What can multiprocessing and dill do together?
Asked Answered
V

4

59

I would like to use the multiprocessing library in Python. Sadly multiprocessing uses pickle which doesn't support functions with closures, lambdas, or functions in __main__. All three of these are important to me

In [1]: import pickle

In [2]: pickle.dumps(lambda x: x)
PicklingError: Can't pickle <function <lambda> at 0x23c0e60>: it's not found as __main__.<lambda>

Fortunately there is dill a more robust pickle. Apparently dill performs magic on import to make pickle work

In [3]: import dill

In [4]: pickle.dumps(lambda x: x)
Out[4]: "cdill.dill\n_load_type\np0\n(S'FunctionType'\np1 ...

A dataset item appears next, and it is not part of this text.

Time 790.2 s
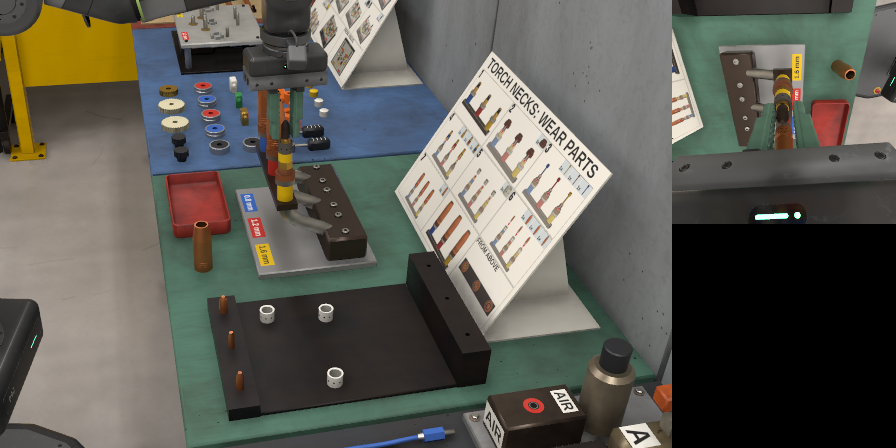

This is very encouraging, particularly because I don't have access to the multiprocessing source code. Sadly, I still can't get this very basic example to work

import multiprocessing as mp
import dill

p = mp.Pool(4)
print p.map(lambda x: x**2, range(10))

Why is this? What am I missing? Exactly what are the limitations on the multiprocessing+dill combination?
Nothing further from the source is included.